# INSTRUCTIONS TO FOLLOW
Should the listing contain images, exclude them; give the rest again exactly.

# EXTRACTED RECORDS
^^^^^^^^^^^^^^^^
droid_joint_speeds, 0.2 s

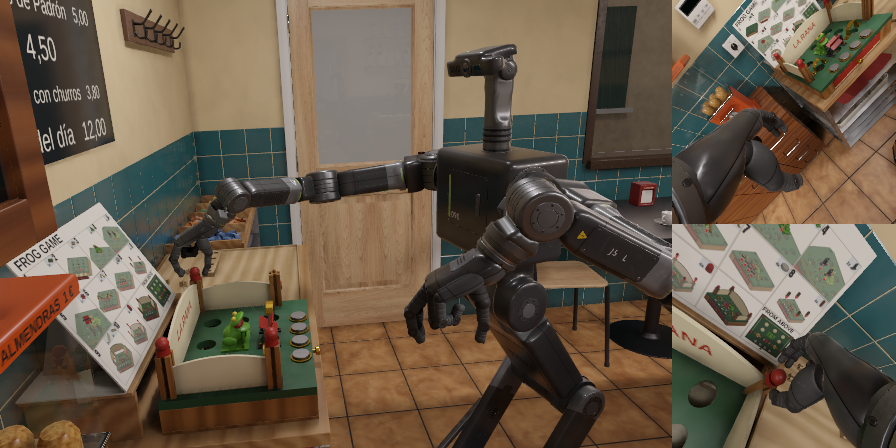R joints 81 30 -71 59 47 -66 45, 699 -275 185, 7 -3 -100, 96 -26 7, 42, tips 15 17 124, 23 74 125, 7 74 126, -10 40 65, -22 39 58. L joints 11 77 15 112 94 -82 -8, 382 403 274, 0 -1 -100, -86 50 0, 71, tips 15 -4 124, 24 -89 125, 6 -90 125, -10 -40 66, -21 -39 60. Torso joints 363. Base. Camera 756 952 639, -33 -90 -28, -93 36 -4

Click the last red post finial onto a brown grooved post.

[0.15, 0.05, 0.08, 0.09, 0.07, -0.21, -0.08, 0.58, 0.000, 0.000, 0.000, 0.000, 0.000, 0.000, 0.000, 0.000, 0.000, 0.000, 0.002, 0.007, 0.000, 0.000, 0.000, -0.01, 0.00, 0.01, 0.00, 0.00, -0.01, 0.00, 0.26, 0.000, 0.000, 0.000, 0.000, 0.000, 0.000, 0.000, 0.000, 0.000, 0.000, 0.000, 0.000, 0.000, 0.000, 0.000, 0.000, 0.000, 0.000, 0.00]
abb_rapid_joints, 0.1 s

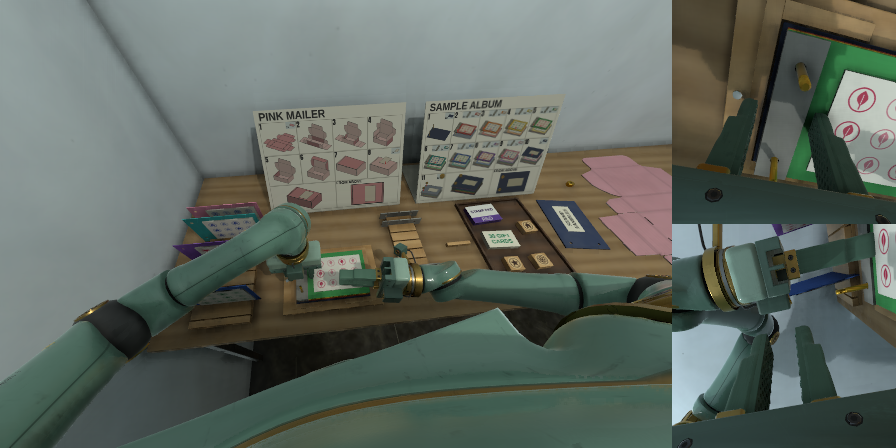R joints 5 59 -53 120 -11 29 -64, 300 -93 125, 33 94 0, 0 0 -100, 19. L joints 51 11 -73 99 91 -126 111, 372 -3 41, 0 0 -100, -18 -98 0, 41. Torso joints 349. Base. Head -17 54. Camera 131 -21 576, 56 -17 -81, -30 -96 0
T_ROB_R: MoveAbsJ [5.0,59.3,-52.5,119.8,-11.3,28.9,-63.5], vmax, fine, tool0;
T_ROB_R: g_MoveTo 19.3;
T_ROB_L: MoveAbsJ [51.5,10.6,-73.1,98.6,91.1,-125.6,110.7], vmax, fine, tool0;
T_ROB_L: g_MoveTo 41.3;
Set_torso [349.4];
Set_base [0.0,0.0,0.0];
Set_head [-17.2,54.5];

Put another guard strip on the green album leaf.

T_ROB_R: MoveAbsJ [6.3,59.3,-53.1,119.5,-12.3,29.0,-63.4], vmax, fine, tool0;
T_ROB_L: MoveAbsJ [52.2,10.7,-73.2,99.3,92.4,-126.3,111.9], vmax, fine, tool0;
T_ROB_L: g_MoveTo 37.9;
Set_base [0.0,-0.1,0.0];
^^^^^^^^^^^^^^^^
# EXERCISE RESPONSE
droid_joint_speeds, 0.2 s

R joints 81 30 -71 59 47 -66 45, 699 -275 185, 7 -3 -100, 96 -26 7, 42, tips 15 17 124, 23 74 125, 7 74 126, -10 40 65, -22 39 58. L joints 11 77 15 112 94 -82 -8, 382 403 274, 0 -1 -100, -86 50 0, 71, tips 15 -4 124, 24 -89 125, 6 -90 125, -10 -40 66, -21 -39 60. Torso joints 363. Base. Camera 756 952 639, -33 -90 -28, -93 36 -4

Click the last red post finial onto a brown grooved post.

[0.15, 0.05, 0.08, 0.09, 0.07, -0.21, -0.08, 0.58, 0.000, 0.000, 0.000, 0.000, 0.000, 0.000, 0.000, 0.000, 0.000, 0.000, 0.002, 0.007, 0.000, 0.000, 0.000, -0.01, 0.00, 0.01, 0.00, 0.00, -0.01, 0.00, 0.26, 0.000, 0.000, 0.000, 0.000, 0.000, 0.000, 0.000, 0.000, 0.000, 0.000, 0.000, 0.000, 0.000, 0.000, 0.000, 0.000, 0.000, 0.000, 0.00]
abb_rapid_joints, 0.1 s

R joints 5 59 -53 120 -11 29 -64, 300 -93 125, 33 94 0, 0 0 -100, 19. L joints 51 11 -73 99 91 -126 111, 372 -3 41, 0 0 -100, -18 -98 0, 41. Torso joints 349. Base. Head -17 54. Camera 131 -21 576, 56 -17 -81, -30 -96 0
T_ROB_R: MoveAbsJ [5.0,59.3,-52.5,119.8,-11.3,28.9,-63.5], vmax, fine, tool0;
T_ROB_R: g_MoveTo 19.3;
T_ROB_L: MoveAbsJ [51.5,10.6,-73.1,98.6,91.1,-125.6,110.7], vmax, fine, tool0;
T_ROB_L: g_MoveTo 41.3;
Set_torso [349.4];
Set_base [0.0,0.0,0.0];
Set_head [-17.2,54.5];

Put another guard strip on the green album leaf.

T_ROB_R: MoveAbsJ [6.3,59.3,-53.1,119.5,-12.3,29.0,-63.4], vmax, fine, tool0;
T_ROB_L: MoveAbsJ [52.2,10.7,-73.2,99.3,92.4,-126.3,111.9], vmax, fine, tool0;
T_ROB_L: g_MoveTo 37.9;
Set_base [0.0,-0.1,0.0];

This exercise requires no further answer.